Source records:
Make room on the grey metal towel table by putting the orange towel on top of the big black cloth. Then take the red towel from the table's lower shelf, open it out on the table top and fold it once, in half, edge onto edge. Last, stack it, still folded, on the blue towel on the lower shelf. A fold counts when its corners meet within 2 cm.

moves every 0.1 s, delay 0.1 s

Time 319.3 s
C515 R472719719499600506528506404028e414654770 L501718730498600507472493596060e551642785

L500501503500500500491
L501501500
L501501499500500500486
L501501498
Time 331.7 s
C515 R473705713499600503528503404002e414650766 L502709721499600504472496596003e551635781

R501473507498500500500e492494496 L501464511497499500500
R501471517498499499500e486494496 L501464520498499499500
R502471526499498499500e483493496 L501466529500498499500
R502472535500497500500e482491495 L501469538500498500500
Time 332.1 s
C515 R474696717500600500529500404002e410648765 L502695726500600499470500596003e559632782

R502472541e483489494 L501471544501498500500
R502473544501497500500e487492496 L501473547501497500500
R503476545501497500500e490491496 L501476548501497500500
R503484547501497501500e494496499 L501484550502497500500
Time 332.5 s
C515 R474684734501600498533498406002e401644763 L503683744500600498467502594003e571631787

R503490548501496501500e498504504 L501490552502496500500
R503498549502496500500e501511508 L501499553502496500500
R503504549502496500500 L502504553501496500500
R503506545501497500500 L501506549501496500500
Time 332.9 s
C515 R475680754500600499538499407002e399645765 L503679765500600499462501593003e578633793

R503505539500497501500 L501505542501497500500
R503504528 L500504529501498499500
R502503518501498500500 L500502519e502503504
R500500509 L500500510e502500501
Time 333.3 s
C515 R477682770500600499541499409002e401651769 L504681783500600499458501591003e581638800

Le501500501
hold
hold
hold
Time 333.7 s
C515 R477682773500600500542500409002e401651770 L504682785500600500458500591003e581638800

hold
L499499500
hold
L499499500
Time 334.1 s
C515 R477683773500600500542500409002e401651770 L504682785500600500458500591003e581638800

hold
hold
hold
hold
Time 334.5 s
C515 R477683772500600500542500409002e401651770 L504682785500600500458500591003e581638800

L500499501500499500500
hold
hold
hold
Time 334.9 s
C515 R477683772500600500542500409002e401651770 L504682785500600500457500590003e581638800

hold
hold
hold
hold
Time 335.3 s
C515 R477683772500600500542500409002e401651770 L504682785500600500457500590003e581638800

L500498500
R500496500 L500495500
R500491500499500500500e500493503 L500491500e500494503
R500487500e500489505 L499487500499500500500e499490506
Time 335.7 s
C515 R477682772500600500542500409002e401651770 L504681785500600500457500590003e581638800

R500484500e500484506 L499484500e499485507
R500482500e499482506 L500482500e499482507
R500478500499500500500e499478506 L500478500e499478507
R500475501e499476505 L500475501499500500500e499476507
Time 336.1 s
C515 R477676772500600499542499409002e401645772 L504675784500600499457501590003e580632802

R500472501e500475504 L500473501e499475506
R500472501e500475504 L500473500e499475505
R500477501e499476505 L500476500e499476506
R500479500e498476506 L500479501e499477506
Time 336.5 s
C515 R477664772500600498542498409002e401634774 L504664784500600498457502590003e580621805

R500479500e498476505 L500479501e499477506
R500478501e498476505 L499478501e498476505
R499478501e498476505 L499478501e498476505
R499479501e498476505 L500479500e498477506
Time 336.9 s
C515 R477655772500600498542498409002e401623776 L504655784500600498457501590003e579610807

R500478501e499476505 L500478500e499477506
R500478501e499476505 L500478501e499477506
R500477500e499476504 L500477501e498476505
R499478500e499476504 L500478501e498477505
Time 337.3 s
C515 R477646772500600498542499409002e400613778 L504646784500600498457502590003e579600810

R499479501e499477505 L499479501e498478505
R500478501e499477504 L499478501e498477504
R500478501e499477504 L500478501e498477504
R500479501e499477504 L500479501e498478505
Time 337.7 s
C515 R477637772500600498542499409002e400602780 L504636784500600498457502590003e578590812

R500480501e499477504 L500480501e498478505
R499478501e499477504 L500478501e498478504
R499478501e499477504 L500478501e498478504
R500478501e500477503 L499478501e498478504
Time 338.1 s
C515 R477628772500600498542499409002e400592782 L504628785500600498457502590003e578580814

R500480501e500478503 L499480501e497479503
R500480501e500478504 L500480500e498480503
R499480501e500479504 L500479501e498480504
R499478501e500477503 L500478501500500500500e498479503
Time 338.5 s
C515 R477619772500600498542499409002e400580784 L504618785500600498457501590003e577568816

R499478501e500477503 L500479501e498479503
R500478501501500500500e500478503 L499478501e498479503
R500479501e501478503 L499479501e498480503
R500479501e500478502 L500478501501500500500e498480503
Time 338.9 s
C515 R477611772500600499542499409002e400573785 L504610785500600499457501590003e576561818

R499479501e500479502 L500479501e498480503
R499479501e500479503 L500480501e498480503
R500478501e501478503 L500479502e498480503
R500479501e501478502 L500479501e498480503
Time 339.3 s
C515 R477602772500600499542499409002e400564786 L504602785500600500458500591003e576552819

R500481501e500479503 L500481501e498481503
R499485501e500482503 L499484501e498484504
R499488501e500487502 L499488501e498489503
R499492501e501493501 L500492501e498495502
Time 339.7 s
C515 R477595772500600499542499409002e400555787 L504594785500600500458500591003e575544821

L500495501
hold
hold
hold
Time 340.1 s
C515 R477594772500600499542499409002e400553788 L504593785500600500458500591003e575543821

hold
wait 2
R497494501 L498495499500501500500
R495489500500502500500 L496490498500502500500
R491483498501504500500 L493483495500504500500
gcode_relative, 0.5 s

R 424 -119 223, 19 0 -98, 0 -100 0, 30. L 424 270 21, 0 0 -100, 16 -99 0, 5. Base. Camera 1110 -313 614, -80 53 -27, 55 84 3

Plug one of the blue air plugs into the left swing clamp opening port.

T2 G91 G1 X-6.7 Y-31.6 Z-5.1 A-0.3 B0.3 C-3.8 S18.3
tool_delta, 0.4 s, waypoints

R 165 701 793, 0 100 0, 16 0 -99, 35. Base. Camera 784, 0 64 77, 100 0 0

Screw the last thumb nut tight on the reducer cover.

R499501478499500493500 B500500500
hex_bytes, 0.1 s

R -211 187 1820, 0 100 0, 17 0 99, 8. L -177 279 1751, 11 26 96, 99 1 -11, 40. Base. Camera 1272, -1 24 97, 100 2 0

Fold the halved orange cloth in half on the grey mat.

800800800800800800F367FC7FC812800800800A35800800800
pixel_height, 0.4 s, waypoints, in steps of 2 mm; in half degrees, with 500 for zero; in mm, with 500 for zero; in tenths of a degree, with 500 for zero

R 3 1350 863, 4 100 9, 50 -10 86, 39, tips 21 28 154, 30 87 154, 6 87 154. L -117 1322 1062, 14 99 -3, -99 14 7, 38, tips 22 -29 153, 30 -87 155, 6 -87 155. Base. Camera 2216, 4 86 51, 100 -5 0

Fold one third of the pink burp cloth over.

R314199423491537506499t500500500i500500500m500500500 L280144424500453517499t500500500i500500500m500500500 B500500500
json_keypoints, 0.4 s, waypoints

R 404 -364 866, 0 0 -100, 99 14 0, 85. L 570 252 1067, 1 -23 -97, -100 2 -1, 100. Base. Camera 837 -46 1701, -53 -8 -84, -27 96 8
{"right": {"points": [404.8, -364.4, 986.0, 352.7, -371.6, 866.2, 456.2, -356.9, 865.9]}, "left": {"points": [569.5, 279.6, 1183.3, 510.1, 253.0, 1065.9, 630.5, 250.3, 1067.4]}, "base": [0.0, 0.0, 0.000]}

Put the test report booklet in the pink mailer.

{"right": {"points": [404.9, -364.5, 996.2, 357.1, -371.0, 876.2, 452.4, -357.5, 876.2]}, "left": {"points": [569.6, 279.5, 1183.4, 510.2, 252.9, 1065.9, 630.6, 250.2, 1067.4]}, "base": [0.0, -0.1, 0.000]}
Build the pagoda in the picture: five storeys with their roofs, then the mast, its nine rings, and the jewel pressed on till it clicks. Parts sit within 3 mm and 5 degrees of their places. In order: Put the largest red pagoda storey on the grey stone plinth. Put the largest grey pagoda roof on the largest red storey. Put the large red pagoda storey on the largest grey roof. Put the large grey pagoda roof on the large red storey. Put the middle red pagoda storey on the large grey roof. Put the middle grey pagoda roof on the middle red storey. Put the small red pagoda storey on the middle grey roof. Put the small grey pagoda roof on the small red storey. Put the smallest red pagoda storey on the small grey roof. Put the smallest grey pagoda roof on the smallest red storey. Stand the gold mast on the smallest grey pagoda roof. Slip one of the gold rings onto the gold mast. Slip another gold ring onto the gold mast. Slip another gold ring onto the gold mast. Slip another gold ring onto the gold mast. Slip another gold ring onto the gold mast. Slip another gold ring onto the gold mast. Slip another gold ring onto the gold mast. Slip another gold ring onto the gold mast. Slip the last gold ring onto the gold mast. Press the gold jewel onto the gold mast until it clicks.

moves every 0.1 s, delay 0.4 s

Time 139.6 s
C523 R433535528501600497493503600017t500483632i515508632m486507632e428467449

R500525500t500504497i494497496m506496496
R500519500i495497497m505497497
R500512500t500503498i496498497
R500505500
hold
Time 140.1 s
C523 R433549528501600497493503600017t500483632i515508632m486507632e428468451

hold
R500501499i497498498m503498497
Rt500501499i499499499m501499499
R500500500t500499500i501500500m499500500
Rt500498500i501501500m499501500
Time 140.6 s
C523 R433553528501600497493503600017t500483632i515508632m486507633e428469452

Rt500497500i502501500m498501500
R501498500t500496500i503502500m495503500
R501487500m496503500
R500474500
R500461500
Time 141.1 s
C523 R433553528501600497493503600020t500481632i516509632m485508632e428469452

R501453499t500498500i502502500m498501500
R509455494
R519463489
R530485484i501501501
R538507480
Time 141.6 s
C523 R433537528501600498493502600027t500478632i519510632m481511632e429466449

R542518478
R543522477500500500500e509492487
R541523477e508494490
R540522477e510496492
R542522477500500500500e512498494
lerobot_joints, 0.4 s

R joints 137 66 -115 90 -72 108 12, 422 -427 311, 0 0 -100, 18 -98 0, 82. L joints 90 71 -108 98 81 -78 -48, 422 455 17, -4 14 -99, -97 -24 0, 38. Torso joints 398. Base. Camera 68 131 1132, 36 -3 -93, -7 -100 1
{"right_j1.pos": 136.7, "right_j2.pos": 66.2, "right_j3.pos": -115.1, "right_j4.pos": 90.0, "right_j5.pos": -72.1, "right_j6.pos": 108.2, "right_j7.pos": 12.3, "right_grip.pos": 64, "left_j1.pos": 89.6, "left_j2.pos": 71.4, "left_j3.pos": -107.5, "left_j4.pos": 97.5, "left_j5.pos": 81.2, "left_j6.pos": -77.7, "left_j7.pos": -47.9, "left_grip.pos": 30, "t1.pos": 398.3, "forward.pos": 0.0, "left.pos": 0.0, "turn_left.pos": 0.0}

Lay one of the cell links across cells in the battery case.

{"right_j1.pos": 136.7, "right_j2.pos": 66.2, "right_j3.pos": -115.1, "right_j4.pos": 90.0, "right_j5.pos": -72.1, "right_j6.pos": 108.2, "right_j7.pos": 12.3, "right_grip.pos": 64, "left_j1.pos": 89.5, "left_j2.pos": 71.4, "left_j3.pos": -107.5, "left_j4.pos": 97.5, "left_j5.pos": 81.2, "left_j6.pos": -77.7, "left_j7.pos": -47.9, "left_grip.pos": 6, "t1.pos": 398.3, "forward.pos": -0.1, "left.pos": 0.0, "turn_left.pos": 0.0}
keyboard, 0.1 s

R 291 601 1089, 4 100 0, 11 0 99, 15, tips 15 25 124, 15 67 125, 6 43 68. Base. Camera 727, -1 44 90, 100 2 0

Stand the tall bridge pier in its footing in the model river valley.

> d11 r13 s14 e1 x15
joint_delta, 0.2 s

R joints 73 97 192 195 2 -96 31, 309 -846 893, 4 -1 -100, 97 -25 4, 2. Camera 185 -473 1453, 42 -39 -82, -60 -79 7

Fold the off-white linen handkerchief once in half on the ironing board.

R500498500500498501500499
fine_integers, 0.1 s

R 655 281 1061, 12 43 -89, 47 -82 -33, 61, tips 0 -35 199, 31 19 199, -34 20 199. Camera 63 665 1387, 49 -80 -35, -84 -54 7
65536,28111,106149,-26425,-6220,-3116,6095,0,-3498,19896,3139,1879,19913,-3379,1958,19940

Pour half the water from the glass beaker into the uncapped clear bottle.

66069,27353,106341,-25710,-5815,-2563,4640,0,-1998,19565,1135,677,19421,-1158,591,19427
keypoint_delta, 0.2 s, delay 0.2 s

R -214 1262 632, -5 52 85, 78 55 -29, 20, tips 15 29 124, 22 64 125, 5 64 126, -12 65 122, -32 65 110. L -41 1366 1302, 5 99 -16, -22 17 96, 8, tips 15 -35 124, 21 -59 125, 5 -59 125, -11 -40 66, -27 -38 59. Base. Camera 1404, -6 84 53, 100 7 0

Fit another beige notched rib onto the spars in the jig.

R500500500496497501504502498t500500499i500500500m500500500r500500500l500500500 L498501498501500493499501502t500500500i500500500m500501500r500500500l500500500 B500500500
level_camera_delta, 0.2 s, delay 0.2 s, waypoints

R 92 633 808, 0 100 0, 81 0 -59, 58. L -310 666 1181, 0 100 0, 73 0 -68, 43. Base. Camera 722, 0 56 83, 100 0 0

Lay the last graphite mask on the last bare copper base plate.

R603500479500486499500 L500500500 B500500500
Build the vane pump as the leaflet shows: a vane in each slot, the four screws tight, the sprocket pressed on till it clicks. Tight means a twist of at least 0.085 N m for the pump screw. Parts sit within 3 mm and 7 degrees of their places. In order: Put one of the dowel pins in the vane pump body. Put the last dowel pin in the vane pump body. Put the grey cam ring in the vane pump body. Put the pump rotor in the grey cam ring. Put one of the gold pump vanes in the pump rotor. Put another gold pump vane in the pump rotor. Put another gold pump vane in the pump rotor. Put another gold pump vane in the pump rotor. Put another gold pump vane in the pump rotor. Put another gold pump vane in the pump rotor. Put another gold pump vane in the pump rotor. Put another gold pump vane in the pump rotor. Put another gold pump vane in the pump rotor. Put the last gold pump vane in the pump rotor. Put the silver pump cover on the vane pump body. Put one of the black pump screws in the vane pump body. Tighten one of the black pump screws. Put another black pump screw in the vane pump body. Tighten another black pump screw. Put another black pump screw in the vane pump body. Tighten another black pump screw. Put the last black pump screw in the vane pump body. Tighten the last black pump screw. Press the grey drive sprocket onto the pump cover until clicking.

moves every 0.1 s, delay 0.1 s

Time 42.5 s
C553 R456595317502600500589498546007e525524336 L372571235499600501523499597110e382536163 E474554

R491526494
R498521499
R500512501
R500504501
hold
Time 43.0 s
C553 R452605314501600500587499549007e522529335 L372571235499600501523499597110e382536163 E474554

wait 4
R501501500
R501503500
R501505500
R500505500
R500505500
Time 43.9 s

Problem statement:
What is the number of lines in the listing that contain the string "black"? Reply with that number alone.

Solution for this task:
2